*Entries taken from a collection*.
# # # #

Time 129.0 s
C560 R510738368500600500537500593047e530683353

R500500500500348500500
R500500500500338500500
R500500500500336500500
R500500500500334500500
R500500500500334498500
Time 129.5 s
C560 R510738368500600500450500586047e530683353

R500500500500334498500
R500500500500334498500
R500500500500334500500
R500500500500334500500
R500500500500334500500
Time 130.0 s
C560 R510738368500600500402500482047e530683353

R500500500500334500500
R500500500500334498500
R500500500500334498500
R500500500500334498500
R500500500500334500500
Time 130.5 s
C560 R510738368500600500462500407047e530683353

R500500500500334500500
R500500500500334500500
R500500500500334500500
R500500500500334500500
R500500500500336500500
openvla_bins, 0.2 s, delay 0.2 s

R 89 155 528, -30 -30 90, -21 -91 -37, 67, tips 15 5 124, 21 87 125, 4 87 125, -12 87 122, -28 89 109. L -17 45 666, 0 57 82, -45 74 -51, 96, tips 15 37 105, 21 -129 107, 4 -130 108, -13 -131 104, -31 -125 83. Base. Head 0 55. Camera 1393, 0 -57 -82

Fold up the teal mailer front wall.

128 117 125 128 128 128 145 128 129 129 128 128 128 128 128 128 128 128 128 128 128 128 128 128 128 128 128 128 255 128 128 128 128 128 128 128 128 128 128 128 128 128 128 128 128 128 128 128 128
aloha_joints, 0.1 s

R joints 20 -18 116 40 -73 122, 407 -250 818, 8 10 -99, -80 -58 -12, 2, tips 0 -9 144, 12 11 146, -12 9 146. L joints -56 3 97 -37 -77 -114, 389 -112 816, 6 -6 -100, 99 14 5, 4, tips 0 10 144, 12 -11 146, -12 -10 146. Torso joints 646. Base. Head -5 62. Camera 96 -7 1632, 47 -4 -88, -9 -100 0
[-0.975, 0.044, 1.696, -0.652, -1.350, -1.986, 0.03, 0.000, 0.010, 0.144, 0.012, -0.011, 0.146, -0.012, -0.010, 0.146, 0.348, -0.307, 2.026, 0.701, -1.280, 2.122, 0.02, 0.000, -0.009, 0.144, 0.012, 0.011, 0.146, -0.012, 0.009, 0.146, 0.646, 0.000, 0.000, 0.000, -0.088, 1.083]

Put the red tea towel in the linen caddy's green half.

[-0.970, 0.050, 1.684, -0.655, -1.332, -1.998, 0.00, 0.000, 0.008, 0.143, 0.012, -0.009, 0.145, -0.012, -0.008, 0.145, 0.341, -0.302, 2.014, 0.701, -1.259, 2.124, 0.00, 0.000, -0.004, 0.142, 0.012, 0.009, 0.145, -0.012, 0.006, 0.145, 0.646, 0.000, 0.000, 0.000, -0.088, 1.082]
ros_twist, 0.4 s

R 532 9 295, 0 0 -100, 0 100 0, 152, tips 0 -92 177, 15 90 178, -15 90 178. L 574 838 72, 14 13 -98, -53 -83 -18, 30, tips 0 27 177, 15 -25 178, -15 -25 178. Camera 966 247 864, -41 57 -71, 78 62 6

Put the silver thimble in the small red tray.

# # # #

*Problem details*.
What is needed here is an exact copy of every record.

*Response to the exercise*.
Time 129.0 s
C560 R510738368500600500537500593047e530683353

R500500500500348500500
R500500500500338500500
R500500500500336500500
R500500500500334500500
R500500500500334498500
Time 129.5 s
C560 R510738368500600500450500586047e530683353

R500500500500334498500
R500500500500334498500
R500500500500334500500
R500500500500334500500
R500500500500334500500
Time 130.0 s
C560 R510738368500600500402500482047e530683353

R500500500500334500500
R500500500500334498500
R500500500500334498500
R500500500500334498500
R500500500500334500500
Time 130.5 s
C560 R510738368500600500462500407047e530683353

R500500500500334500500
R500500500500334500500
R500500500500334500500
R500500500500334500500
R500500500500336500500
openvla_bins, 0.2 s, delay 0.2 s

R 89 155 528, -30 -30 90, -21 -91 -37, 67, tips 15 5 124, 21 87 125, 4 87 125, -12 87 122, -28 89 109. L -17 45 666, 0 57 82, -45 74 -51, 96, tips 15 37 105, 21 -129 107, 4 -130 108, -13 -131 104, -31 -125 83. Base. Head 0 55. Camera 1393, 0 -57 -82

Fold up the teal mailer front wall.

128 117 125 128 128 128 145 128 129 129 128 128 128 128 128 128 128 128 128 128 128 128 128 128 128 128 128 128 255 128 128 128 128 128 128 128 128 128 128 128 128 128 128 128 128 128 128 128 128
aloha_joints, 0.1 s

R joints 20 -18 116 40 -73 122, 407 -250 818, 8 10 -99, -80 -58 -12, 2, tips 0 -9 144, 12 11 146, -12 9 146. L joints -56 3 97 -37 -77 -114, 389 -112 816, 6 -6 -100, 99 14 5, 4, tips 0 10 144, 12 -11 146, -12 -10 146. Torso joints 646. Base. Head -5 62. Camera 96 -7 1632, 47 -4 -88, -9 -100 0
[-0.975, 0.044, 1.696, -0.652, -1.350, -1.986, 0.03, 0.000, 0.010, 0.144, 0.012, -0.011, 0.146, -0.012, -0.010, 0.146, 0.348, -0.307, 2.026, 0.701, -1.280, 2.122, 0.02, 0.000, -0.009, 0.144, 0.012, 0.011, 0.146, -0.012, 0.009, 0.146, 0.646, 0.000, 0.000, 0.000, -0.088, 1.083]

Put the red tea towel in the linen caddy's green half.

[-0.970, 0.050, 1.684, -0.655, -1.332, -1.998, 0.00, 0.000, 0.008, 0.143, 0.012, -0.009, 0.145, -0.012, -0.008, 0.145, 0.341, -0.302, 2.014, 0.701, -1.259, 2.124, 0.00, 0.000, -0.004, 0.142, 0.012, 0.009, 0.145, -0.012, 0.006, 0.145, 0.646, 0.000, 0.000, 0.000, -0.088, 1.082]
ros_twist, 0.4 s

R 532 9 295, 0 0 -100, 0 100 0, 152, tips 0 -92 177, 15 90 178, -15 90 178. L 574 838 72, 14 13 -98, -53 -83 -18, 30, tips 0 27 177, 15 -25 178, -15 -25 178. Camera 966 247 864, -41 57 -71, 78 62 6

Put the silver thimble in the small red tray.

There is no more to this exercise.